The Schurz statue is unsullied by the verdigris now eating away at another of Bitter’s sculptures — that of Franz Sigel residing on West 106th Street and Riverside, currently earmarked for renovation. Schurz and Sigel both have parks named after them. (Karl Bitter, alas, does not. New York reserves its laurels for its heros, not the artists who render the legacy.)

We know that Schurz was a military man, a political reformer, and a journalist. He spent the majority of his life outside of New York, served as Secretary of the Interior for President Rutherford Hayes, moving to the city in 1881, ostensibly to retire. But a man of his insurmountable energies could not settle down. He had twenty-five years left in his life to make a name. And he did. Starting with his immediate rise to editor-in-chief of the New York Evening Post in 1883 and followed by becoming one of the Mugwumps supporting Grover Cleveland the following year. He spoke out against Tammany Hall, drawing enthusiasm for his remarks even as a fife and drum corps passed by.

The first fact that, in our efforts for good government, stares us in the face is the existence of an organization — Tammany Hall — whose very purpose it is to give the city the worst government it dares, to the end of making money out of it. And this organization has been for years, and is now, in full possession of the municipal power.

schurzreal.gifSchurz spoke these words as two friends of his were the top mayoral candidates. He would not let friendships get in the way of principle. Likewise, he did not think much of William Jennings Bryan and also campaigned against him.

As the New York City Department of Parks & Recreation is proud to announce, he was an adopted New Yorker and was often unpredictable with his political choices. Schurz was gleefully antagonistic, and on September 22, 1900, he resigned his Presidencies of the National Civil Service Reform League and the Civil Service Reform Association of New York, observing, “I frankly confess that on account of my position of antagonism to other policies of the Administration, the performance of my part of that duty is especially unwelcome to me.” But he could not quite give this ghost up and was elected the following year as President of the Civil Service Reform Association.

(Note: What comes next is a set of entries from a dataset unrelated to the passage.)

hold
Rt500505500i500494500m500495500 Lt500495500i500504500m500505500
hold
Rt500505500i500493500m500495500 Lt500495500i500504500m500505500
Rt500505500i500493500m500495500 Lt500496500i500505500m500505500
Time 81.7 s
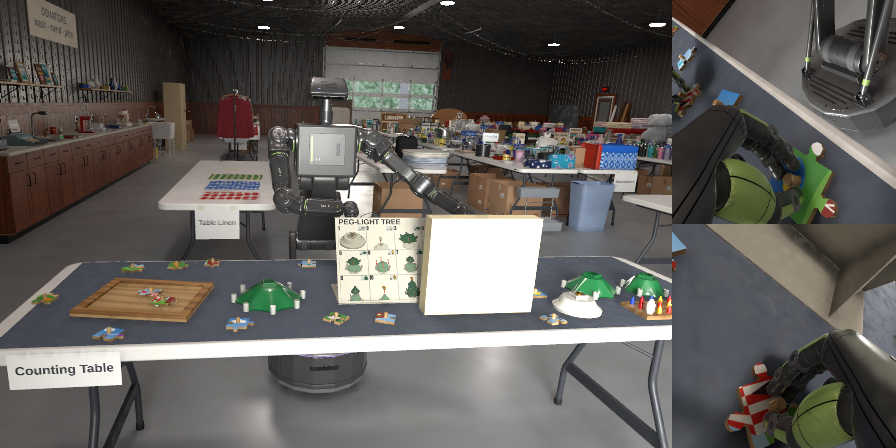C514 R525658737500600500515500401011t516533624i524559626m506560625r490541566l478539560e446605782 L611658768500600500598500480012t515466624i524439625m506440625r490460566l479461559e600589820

When Schurz was buried in Sleepy Hollow in May 1906, he had an audience both rich and poor. Andrew Carnegie and Joseph H. Choate stood beneath one umbrella. The Times described Schurz as “a publicist and patriot.” The funeral was attended only by relatives and close friends, but policemen had to stop many who hoped to get a view of Schurz’s coffin. It was Choate who ensured that the statue now standing in Morningside Park was completed.

Schurz had a reformist ebullience scarcely seen in the present political age. We now seem to settle for charisma and monoglot messages about hope. Those who do stand out are censored or declared too lunatic for the political arena. This stands in sharp contrast to the words Choate unfurled during the statue’s unveiling, “As a leader he did what is so seldom seen and yet so necessary in the upholding of the best in public life. He put expediency above personal and party advantage. He never allowed party to lead him in the wrong direction, and for years he stood alone, an independent figure in party and public life.”

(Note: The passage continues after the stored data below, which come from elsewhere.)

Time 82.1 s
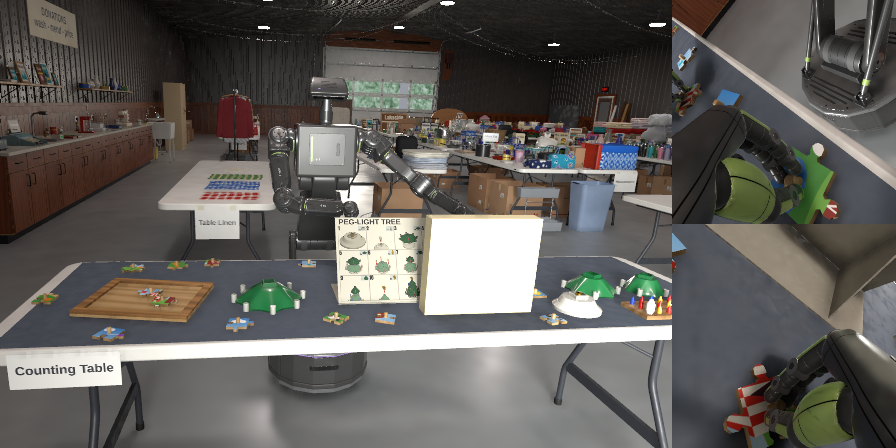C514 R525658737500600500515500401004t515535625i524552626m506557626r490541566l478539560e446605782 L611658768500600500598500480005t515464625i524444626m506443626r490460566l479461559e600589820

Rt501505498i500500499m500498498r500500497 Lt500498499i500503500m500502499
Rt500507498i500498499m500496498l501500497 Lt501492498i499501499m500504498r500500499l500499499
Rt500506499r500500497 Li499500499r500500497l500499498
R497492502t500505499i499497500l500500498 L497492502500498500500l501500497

At the pedestal before Schurz’s form are the words: CARL SCHURZ Defender of Liberty and Friend of Human Right.

schurz2.jpg

Today, who knows Schurz’s name outside of hard-core history buffs, fans of The Who, and curiosity seekers? Not long ago, when I visited Schurz’s statue, I observed a broken bottle of Gilbey’s upon the faded ornamental brick. The bottle had apparently been thrown at Schurz, and the glass shards glistened more resolutely than the brick. While the bottle, in all likelihood, had been hurled by a cavalier youth, I couldn’t help but contemplate whether there was a rejection of Schurz’s spirit in the air. History was apparently the work of others. But it seemed to me that it was the other way around.